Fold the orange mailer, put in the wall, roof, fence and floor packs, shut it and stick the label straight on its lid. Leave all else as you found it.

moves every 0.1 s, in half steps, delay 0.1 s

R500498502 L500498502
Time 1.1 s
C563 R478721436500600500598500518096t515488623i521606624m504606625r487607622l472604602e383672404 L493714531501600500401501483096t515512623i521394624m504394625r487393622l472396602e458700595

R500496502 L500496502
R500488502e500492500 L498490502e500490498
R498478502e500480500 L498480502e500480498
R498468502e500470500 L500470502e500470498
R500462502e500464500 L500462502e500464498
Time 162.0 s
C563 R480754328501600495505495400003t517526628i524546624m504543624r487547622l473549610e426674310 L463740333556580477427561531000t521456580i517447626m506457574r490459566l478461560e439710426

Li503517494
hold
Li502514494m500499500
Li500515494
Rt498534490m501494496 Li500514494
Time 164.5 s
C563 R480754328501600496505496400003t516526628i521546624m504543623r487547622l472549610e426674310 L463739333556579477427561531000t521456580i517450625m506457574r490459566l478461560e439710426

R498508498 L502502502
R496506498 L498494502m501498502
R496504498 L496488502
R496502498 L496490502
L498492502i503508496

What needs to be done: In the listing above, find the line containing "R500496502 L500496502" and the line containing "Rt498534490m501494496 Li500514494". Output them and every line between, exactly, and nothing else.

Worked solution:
R500496502 L500496502
R500488502e500492500 L498490502e500490498
R498478502e500480500 L498480502e500480498
R498468502e500470500 L500470502e500470498
R500462502e500464500 L500462502e500464498
Time 162.0 s
C563 R480754328501600495505495400003t517526628i524546624m504543624r487547622l473549610e426674310 L463740333556580477427561531000t521456580i517447626m506457574r490459566l478461560e439710426

Li503517494
hold
Li502514494m500499500
Li500515494
Rt498534490m501494496 Li500514494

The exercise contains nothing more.